After last Wednesday’s marathon student-bashing that pushed a couple concept reviews off the agenda, tonight’s meeting portends to be something of a sleeper. Nothing nefarious slipped into the Consent Agenda – even the resolution to amend the town manager’s authority to enter into contracts turns out to extend the authority to department heads, not concentrate it in the hands of a Manager Who Would Be King. And the most controversial aspect of the American Board of Pediatrics’ special use permit application is a request to reduce the number of parking spaces.
If it weren’t for Del Snow and Janet Smith, you might as well stop reading right here.
Snow and Smith each bring forward petitions that deal with workforce rentals. First, the planning board, chaired by Snow, has petitioned the town for more tools with which to do its job. The petition prods the town to, among other things, engage with UNC to figure out in concrete, realistic terms the demand for off-campus student housing and to develop a long overdue workforce housing plan before all available parcels have been glitterated into high-priced rentals.
Smith took the lead on the Franklin-Rosemary Historic District’s request to have its own small area plan, separate from the MLK South area, which won’t convene a task force until 2014, long after council will have ruled on the Bicycle Apartments at Central Park’s request to build a 194-unit apartment building that would house 608 students. The town’s recommendation is to deny the historic district’s request.
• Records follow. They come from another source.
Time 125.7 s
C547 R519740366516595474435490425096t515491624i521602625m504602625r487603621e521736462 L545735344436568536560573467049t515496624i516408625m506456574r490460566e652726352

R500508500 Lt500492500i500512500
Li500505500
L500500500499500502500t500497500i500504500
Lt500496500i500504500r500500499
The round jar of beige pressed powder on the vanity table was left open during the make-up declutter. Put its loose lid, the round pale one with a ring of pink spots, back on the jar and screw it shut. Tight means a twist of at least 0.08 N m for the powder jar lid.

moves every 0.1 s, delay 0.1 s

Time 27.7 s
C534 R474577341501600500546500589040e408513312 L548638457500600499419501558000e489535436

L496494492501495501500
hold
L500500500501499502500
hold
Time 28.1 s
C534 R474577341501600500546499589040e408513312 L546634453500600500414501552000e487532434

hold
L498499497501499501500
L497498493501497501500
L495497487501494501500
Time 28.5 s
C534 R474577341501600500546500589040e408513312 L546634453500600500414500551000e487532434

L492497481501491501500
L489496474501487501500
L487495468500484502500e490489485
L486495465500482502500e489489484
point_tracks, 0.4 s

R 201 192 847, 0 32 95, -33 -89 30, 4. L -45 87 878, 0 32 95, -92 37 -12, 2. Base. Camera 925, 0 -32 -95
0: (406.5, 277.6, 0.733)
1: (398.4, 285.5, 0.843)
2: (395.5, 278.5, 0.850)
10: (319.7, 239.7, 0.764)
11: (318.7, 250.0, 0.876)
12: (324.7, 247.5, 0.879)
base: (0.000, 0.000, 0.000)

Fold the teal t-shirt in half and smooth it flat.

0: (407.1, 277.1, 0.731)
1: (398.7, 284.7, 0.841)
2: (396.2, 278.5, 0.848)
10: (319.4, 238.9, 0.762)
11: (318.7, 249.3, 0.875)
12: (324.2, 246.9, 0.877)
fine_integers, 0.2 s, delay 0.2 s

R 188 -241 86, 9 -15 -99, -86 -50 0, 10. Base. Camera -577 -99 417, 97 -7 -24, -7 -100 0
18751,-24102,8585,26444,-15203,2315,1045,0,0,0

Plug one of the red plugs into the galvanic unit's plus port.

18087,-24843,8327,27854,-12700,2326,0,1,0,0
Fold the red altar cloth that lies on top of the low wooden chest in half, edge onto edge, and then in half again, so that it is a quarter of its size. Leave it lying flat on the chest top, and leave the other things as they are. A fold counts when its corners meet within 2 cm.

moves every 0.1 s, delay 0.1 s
Workforce rentals? Cue Sally Greene. It’s time for her to not just talk the talk but walk the walk. During her presentation to goose council members to appoint her to a seat on the dais, Greene boasted that she had answers to the problem of how to preserve affordable rentals. She’d talked to experts, she said, and she knew a way around the state’s prohibition against municipalities instituting rent control. Just give her a seat on council, she insinuated, and she’d let the town in on her secret solution.
Tune in tonight to find out whether Greene comes through with some answers or whether seven of the eight council members who voted for her last week got snookered again.
– Nancy Oates
DOM
/ January 28, 2013Chapel Hill would be the perfect place to live – if it weren’t for those damn students!
Del Snow
/ January 28, 2013Thanks, Nancy – the Planning Board has indeed discovered the need for data to support the decision making process and I know that this is a concept that everyone in town can agree on! We all want the best future for Chapel Hill…economic stability, environmental stewardship, and affordability will all serve to make that happen.
The Planning Board prefers to not base its decisions on assumptions. Unfortunately, there is not yet a solid resource for the facts that support the 2020 vision. Luckily, Town Council itself recognizes the need for hard questions and reliable answers in planning for our Town.